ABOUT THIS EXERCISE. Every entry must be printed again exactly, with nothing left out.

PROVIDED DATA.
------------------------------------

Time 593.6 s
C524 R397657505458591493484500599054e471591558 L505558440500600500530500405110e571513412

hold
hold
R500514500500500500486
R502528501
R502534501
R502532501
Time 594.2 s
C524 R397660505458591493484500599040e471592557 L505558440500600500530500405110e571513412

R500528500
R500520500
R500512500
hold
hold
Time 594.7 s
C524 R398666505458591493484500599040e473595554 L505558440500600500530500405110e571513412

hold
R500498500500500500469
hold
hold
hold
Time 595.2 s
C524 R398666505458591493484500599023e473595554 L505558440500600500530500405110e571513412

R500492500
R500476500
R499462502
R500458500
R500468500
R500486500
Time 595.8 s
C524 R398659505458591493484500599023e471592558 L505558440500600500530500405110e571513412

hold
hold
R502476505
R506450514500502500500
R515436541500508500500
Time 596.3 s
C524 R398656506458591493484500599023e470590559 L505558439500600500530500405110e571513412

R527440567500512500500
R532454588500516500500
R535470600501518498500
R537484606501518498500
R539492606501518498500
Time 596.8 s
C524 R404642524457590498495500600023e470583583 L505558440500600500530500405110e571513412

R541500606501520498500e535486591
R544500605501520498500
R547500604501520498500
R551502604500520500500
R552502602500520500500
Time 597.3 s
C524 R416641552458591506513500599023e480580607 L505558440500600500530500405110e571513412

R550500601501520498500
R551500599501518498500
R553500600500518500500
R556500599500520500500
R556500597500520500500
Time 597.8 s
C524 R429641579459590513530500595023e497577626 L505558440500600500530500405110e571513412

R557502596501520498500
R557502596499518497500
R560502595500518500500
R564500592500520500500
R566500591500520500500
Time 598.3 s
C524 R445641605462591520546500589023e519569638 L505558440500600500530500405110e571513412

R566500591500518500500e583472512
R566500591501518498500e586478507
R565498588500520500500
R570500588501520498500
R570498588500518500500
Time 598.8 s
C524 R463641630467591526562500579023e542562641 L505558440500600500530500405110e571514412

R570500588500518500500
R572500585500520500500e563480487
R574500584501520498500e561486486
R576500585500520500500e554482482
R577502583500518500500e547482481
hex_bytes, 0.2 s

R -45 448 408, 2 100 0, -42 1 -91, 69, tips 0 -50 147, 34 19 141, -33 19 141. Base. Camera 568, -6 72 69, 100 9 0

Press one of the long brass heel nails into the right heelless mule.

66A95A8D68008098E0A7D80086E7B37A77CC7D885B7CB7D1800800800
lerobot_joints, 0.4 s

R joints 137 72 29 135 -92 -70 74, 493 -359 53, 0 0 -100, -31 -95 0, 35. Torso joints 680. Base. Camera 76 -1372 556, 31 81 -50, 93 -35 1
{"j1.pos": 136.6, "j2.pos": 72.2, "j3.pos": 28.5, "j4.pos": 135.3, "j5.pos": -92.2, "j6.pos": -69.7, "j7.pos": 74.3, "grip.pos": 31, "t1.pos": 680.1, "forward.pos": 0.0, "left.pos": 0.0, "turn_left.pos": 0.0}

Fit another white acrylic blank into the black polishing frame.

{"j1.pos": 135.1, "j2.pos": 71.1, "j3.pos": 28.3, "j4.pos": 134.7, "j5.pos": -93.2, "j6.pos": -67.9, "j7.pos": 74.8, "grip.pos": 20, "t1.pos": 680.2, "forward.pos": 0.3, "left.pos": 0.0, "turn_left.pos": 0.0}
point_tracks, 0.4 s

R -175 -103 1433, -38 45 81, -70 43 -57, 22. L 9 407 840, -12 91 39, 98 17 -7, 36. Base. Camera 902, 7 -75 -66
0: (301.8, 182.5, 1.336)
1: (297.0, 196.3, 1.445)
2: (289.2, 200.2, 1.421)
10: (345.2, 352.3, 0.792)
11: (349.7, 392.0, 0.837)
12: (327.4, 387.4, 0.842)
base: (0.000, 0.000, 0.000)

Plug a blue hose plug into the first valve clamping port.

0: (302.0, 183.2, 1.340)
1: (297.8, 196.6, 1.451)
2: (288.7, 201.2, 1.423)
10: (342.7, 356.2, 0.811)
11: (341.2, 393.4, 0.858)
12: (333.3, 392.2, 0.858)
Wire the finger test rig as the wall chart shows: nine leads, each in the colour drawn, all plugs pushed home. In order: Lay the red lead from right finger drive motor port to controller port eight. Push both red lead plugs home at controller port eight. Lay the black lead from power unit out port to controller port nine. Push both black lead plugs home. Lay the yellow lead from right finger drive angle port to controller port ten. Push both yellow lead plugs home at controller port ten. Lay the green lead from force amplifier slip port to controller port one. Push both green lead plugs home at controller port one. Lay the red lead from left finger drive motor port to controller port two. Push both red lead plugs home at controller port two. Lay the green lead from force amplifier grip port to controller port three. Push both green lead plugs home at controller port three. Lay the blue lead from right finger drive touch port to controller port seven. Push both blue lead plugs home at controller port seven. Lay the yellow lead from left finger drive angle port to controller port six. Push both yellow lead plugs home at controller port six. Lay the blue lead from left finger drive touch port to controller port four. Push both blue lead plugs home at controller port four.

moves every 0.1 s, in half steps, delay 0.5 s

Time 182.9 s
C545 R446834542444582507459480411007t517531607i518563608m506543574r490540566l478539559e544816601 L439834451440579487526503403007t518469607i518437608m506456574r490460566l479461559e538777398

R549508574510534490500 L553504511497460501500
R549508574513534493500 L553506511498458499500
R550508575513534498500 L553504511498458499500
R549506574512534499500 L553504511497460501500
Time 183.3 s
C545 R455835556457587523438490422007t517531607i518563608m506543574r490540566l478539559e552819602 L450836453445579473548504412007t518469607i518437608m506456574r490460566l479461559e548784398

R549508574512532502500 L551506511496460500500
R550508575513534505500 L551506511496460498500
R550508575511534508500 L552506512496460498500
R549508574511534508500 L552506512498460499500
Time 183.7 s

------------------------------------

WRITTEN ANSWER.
Time 593.6 s
C524 R397657505458591493484500599054e471591558 L505558440500600500530500405110e571513412

hold
hold
R500514500500500500486
R502528501
R502534501
R502532501
Time 594.2 s
C524 R397660505458591493484500599040e471592557 L505558440500600500530500405110e571513412

R500528500
R500520500
R500512500
hold
hold
Time 594.7 s
C524 R398666505458591493484500599040e473595554 L505558440500600500530500405110e571513412

hold
R500498500500500500469
hold
hold
hold
Time 595.2 s
C524 R398666505458591493484500599023e473595554 L505558440500600500530500405110e571513412

R500492500
R500476500
R499462502
R500458500
R500468500
R500486500
Time 595.8 s
C524 R398659505458591493484500599023e471592558 L505558440500600500530500405110e571513412

hold
hold
R502476505
R506450514500502500500
R515436541500508500500
Time 596.3 s
C524 R398656506458591493484500599023e470590559 L505558439500600500530500405110e571513412

R527440567500512500500
R532454588500516500500
R535470600501518498500
R537484606501518498500
R539492606501518498500
Time 596.8 s
C524 R404642524457590498495500600023e470583583 L505558440500600500530500405110e571513412

R541500606501520498500e535486591
R544500605501520498500
R547500604501520498500
R551502604500520500500
R552502602500520500500
Time 597.3 s
C524 R416641552458591506513500599023e480580607 L505558440500600500530500405110e571513412

R550500601501520498500
R551500599501518498500
R553500600500518500500
R556500599500520500500
R556500597500520500500
Time 597.8 s
C524 R429641579459590513530500595023e497577626 L505558440500600500530500405110e571513412

R557502596501520498500
R557502596499518497500
R560502595500518500500
R564500592500520500500
R566500591500520500500
Time 598.3 s
C524 R445641605462591520546500589023e519569638 L505558440500600500530500405110e571513412

R566500591500518500500e583472512
R566500591501518498500e586478507
R565498588500520500500
R570500588501520498500
R570498588500518500500
Time 598.8 s
C524 R463641630467591526562500579023e542562641 L505558440500600500530500405110e571514412

R570500588500518500500
R572500585500520500500e563480487
R574500584501520498500e561486486
R576500585500520500500e554482482
R577502583500518500500e547482481
hex_bytes, 0.2 s

R -45 448 408, 2 100 0, -42 1 -91, 69, tips 0 -50 147, 34 19 141, -33 19 141. Base. Camera 568, -6 72 69, 100 9 0

Press one of the long brass heel nails into the right heelless mule.

66A95A8D68008098E0A7D80086E7B37A77CC7D885B7CB7D1800800800
lerobot_joints, 0.4 s

R joints 137 72 29 135 -92 -70 74, 493 -359 53, 0 0 -100, -31 -95 0, 35. Torso joints 680. Base. Camera 76 -1372 556, 31 81 -50, 93 -35 1
{"j1.pos": 136.6, "j2.pos": 72.2, "j3.pos": 28.5, "j4.pos": 135.3, "j5.pos": -92.2, "j6.pos": -69.7, "j7.pos": 74.3, "grip.pos": 31, "t1.pos": 680.1, "forward.pos": 0.0, "left.pos": 0.0, "turn_left.pos": 0.0}

Fit another white acrylic blank into the black polishing frame.

{"j1.pos": 135.1, "j2.pos": 71.1, "j3.pos": 28.3, "j4.pos": 134.7, "j5.pos": -93.2, "j6.pos": -67.9, "j7.pos": 74.8, "grip.pos": 20, "t1.pos": 680.2, "forward.pos": 0.3, "left.pos": 0.0, "turn_left.pos": 0.0}
point_tracks, 0.4 s

R -175 -103 1433, -38 45 81, -70 43 -57, 22. L 9 407 840, -12 91 39, 98 17 -7, 36. Base. Camera 902, 7 -75 -66
0: (301.8, 182.5, 1.336)
1: (297.0, 196.3, 1.445)
2: (289.2, 200.2, 1.421)
10: (345.2, 352.3, 0.792)
11: (349.7, 392.0, 0.837)
12: (327.4, 387.4, 0.842)
base: (0.000, 0.000, 0.000)

Plug a blue hose plug into the first valve clamping port.

0: (302.0, 183.2, 1.340)
1: (297.8, 196.6, 1.451)
2: (288.7, 201.2, 1.423)
10: (342.7, 356.2, 0.811)
11: (341.2, 393.4, 0.858)
12: (333.3, 392.2, 0.858)
Wire the finger test rig as the wall chart shows: nine leads, each in the colour drawn, all plugs pushed home. In order: Lay the red lead from right finger drive motor port to controller port eight. Push both red lead plugs home at controller port eight. Lay the black lead from power unit out port to controller port nine. Push both black lead plugs home. Lay the yellow lead from right finger drive angle port to controller port ten. Push both yellow lead plugs home at controller port ten. Lay the green lead from force amplifier slip port to controller port one. Push both green lead plugs home at controller port one. Lay the red lead from left finger drive motor port to controller port two. Push both red lead plugs home at controller port two. Lay the green lead from force amplifier grip port to controller port three. Push both green lead plugs home at controller port three. Lay the blue lead from right finger drive touch port to controller port seven. Push both blue lead plugs home at controller port seven. Lay the yellow lead from left finger drive angle port to controller port six. Push both yellow lead plugs home at controller port six. Lay the blue lead from left finger drive touch port to controller port four. Push both blue lead plugs home at controller port four.

moves every 0.1 s, in half steps, delay 0.5 s

Time 182.9 s
C545 R446834542444582507459480411007t517531607i518563608m506543574r490540566l478539559e544816601 L439834451440579487526503403007t518469607i518437608m506456574r490460566l479461559e538777398

R549508574510534490500 L553504511497460501500
R549508574513534493500 L553506511498458499500
R550508575513534498500 L553504511498458499500
R549506574512534499500 L553504511497460501500
Time 183.3 s
C545 R455835556457587523438490422007t517531607i518563608m506543574r490540566l478539559e552819602 L450836453445579473548504412007t518469607i518437608m506456574r490460566l479461559e548784398

R549508574512532502500 L551506511496460500500
R550508575513534505500 L551506511496460498500
R550508575511534508500 L552506512496460498500
R549508574511534508500 L552506512498460499500
Time 183.7 s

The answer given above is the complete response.